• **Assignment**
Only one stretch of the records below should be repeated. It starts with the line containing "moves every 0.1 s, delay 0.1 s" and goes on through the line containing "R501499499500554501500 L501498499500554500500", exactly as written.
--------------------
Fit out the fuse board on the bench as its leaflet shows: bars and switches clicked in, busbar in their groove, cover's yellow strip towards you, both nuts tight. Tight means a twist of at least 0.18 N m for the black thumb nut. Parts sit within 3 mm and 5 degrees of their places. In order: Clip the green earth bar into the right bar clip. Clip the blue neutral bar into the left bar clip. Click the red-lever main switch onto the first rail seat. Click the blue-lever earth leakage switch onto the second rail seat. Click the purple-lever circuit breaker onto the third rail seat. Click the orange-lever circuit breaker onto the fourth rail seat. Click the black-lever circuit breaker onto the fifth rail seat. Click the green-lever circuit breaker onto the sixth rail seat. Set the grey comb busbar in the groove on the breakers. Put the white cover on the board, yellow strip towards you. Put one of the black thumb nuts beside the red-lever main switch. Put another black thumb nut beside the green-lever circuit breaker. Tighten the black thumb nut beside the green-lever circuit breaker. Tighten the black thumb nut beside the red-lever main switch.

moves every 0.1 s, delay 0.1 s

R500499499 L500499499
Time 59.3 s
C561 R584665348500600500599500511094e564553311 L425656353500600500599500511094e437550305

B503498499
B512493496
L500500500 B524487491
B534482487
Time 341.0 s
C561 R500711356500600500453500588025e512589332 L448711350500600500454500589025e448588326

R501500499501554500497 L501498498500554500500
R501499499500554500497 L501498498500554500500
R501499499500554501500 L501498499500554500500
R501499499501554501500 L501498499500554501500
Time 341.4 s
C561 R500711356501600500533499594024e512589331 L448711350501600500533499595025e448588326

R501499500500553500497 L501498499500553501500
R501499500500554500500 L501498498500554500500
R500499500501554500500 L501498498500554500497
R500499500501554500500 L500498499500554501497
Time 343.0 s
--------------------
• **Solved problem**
moves every 0.1 s, delay 0.1 s

R500499499 L500499499
Time 59.3 s
C561 R584665348500600500599500511094e564553311 L425656353500600500599500511094e437550305

B503498499
B512493496
L500500500 B524487491
B534482487
Time 341.0 s
C561 R500711356500600500453500588025e512589332 L448711350500600500454500589025e448588326

R501500499501554500497 L501498498500554500500
R501499499500554500497 L501498498500554500500
R501499499500554501500 L501498499500554500500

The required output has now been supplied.